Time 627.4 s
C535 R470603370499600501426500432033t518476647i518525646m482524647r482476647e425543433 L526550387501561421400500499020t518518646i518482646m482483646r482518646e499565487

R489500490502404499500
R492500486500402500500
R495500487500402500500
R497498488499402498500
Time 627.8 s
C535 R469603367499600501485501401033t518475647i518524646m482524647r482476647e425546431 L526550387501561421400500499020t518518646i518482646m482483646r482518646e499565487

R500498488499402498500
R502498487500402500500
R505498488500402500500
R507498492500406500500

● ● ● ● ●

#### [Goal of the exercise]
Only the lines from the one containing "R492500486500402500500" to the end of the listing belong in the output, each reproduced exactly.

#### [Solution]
R492500486500402500500
R495500487500402500500
R497498488499402498500
Time 627.8 s
C535 R469603367499600501485501401033t518475647i518524646m482524647r482476647e425546431 L526550387501561421400500499020t518518646i518482646m482483646r482518646e499565487

R500498488499402498500
R502498487500402500500
R505498488500402500500
R507498492500406500500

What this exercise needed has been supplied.